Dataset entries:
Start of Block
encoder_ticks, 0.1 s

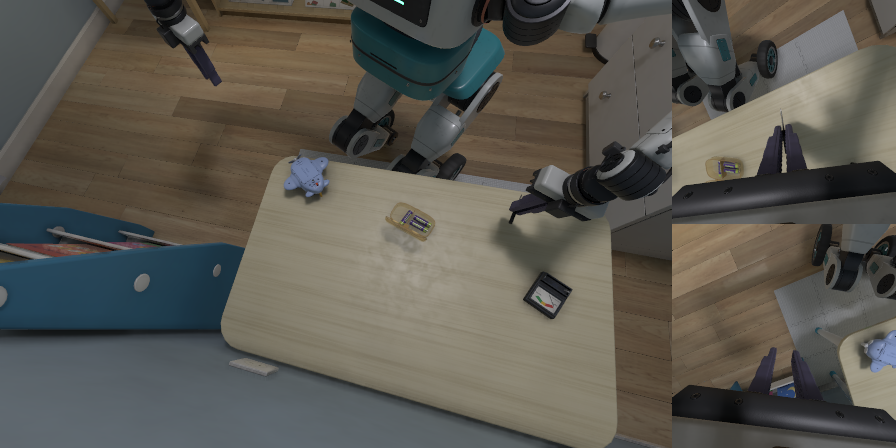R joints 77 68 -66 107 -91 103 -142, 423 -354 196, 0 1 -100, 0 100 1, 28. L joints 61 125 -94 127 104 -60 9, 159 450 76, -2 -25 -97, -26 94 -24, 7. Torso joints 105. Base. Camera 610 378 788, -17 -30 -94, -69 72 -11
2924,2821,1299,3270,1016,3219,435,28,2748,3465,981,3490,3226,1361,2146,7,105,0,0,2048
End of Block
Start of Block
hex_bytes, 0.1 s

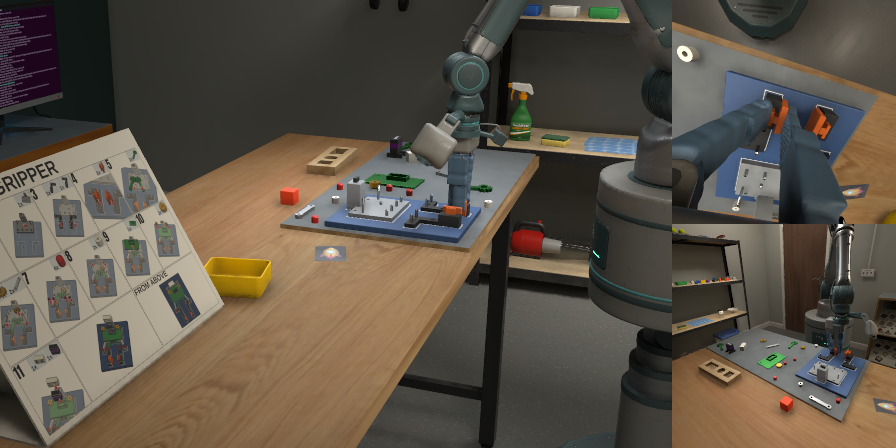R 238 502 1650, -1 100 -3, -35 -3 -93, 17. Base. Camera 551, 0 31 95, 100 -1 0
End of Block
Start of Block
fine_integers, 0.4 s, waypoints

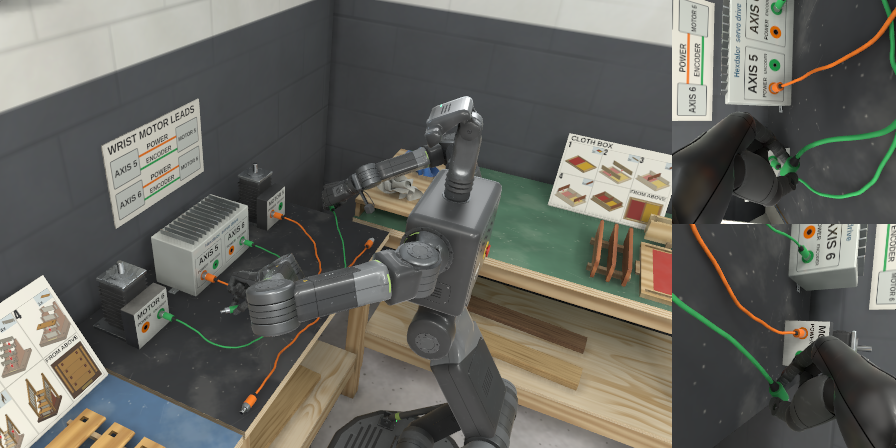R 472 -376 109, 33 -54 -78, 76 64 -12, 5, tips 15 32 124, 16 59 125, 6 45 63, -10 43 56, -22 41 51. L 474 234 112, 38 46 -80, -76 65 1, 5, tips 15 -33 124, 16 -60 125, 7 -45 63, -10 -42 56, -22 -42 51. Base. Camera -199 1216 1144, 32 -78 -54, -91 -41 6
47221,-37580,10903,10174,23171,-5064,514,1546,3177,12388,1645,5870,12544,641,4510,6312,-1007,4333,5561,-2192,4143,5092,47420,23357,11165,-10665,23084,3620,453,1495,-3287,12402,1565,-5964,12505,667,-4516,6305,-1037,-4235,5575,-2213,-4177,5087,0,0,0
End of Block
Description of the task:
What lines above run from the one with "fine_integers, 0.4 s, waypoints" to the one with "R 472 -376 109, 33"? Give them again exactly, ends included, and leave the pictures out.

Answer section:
fine_integers, 0.4 s, waypoints

R 472 -376 109, 33 -54 -78, 76 64 -12, 5, tips 15 32 124, 16 59 125, 6 45 63, -10 43 56, -22 41 51. L 474 234 112, 38 46 -80, -76 65 1, 5, tips 15 -33 124, 16 -60 125, 7 -45 63, -10 -42 56, -22 -42 51. Base. Camera -199 1216 1144, 32 -78 -54, -91 -41 6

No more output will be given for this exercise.